The Woman in the White Kimono by Ana Johns
This poignant tale of honour and racism, based on real-life cases of infanticide and abandonment of babies whose eyes were the wrong colour and skin too light, is interspersed with the contemporary strand about an American woman travelling to Japan to investigate her father’s past. This device, with a character uncovering a family secret on the death of a parent, is reminiscent of Madeleine Bunting’s Island Song, and various other novels that don’t so readily come to mind. In most cases, and certainly in this, I’m much more interested in the historical narrative and find the bereaved daughter’s quest weakens the book. Ana Johns’ writing style verges on the melodramatic, so not for me, but seems to have done well on its release earlier this year in the US. Thanks to Legend Press for my review copy.
Remembered by Yvonne Battle-Felton
Sitting at his bedside in the rundown hospital, Spring relates the story of his origins, and hers.
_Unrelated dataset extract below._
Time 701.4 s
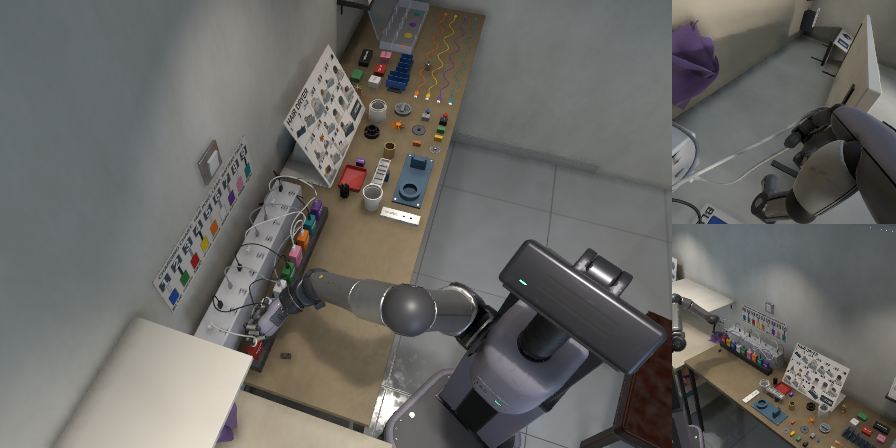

It starts with Ella, a feisty eleven-year-old from a free black family in Pennsylvania, abducted on her way home from church and transported to a Maryland plantation. She’s been brought in for ‘breeding’ purposes: Walker needs more workers but no babies have survived there since Agnes, now fourteen.
While Ella suffers numerous cruelties, including rape, Agnes’ foster mother, along with a coterie of other women, attempts to moderate the damage. But there’s no easy way of preventing more children being born into slavery: what Walker knows as ‘the curse’ is a meticulously orchestrated system of infanticide, suicide and poisonous herbs used as contraception. Nevertheless, both girls become pregnant, one to the girl who will go on to give birth to Edward, on the night they discover they’re free.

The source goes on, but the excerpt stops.